Are Second and Third Level SPICE dataset materialized or they just have the metadata of the lowest level and queries them to get the data?

bennygene · May 13, 2024, 3:01pm

DylanM · May 14, 2024, 2:16pm

Hello @bennygene, can you explain a little more about the situation you are facing so I can help guide you further? Is this question in reference to a dataset that contains multiple joins in QuickSight to other datasets?

Depending on how you have set this up, the data should be materialized for each upon refresh, especially if you are running full refreshes in SPICE. You could double check this as well by having the datasets split up individually, running the refreshes, and comparing to the main table. You can even connect the individually ingested datasets.

Let me know if this helps!

bennygene · May 14, 2024, 7:10pm

@DylanM thank you for your reply I really appreciate it. Here’s more detail that pertains to my Q.
You have SPICE datasets DS1 and DS2 (level ones). You join and connect these two (2) datasets to create a dataset let’s say Lvl2. That’s going to be second level of dataset.
Lvl2 = DS1 join DS2

Similarly if you join that Lvl2 with another dataset say DS3 that will give you Lvl3.
Lvl3 = Lvl2 join DS3

Now, my Qs are:

Are Lvl2 and Lvl3 materialized SPICE dataset or just metadatas pointing to DS1,DS2,DS3 and Lvl2?
If these are materialized, why are we limited to 3 levels?

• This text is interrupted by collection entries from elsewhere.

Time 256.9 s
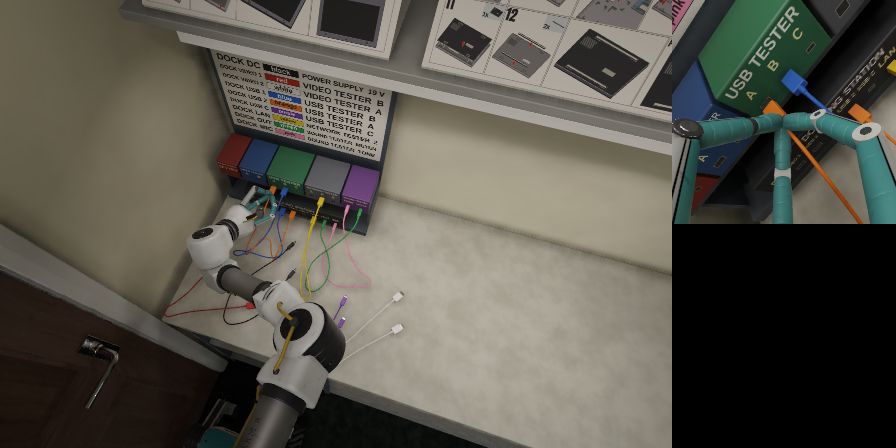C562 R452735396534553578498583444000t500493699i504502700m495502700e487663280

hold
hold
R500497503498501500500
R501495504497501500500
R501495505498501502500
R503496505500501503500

Undertanding what’s happening in the background will help us design our data model properly (efficiently). If everything is materialized then we’re just basically loading our entire data into memory and everytime we request for data or refresh our dashboards, QS will go through all these rows one by one to fetch our data even though we are only querying for Summary information.

As to the SPICE 3 level limit, I’m just curious why would there be a limit if everything is materialized, then the next level should always be the second.?.? (period, question mark, period as in Im not sure)

Thanks and I really appreciate it!

DylanM · May 16, 2024, 3:02pm

Hello @bennygene, okay I did some testing on this and I understand the issue. My first question is, are you pulling all of these datasets that you are joining from the same data source? If so, I would highly recommend switching the joins to custom SQL and running it as a single dataset.

Now, if they are different datasources, then it the problem is exactly what you were mentioning. On refresh, it will keep the stored data of the Lvl1 dataset, and query the Lvl2 and Lvl3 datasets and their linked datasources on refresh. The way to manage this would be to set your Lvl1 dataset to refresh first, and then stagger the refresh of the joined dataset to run after the initial dataset completes.

I understand that is not ideal, but one of those 2 options will be your path forward depending on the number of datasources you are utilizing.

DylanM · May 20, 2024, 3:24pm

Hello @bennygene, since we have not heard back from you with any remaining questions on this issue, I will mark my previous response as the solution. Please let me know if you still need assistance and I can guide you further. Thank you!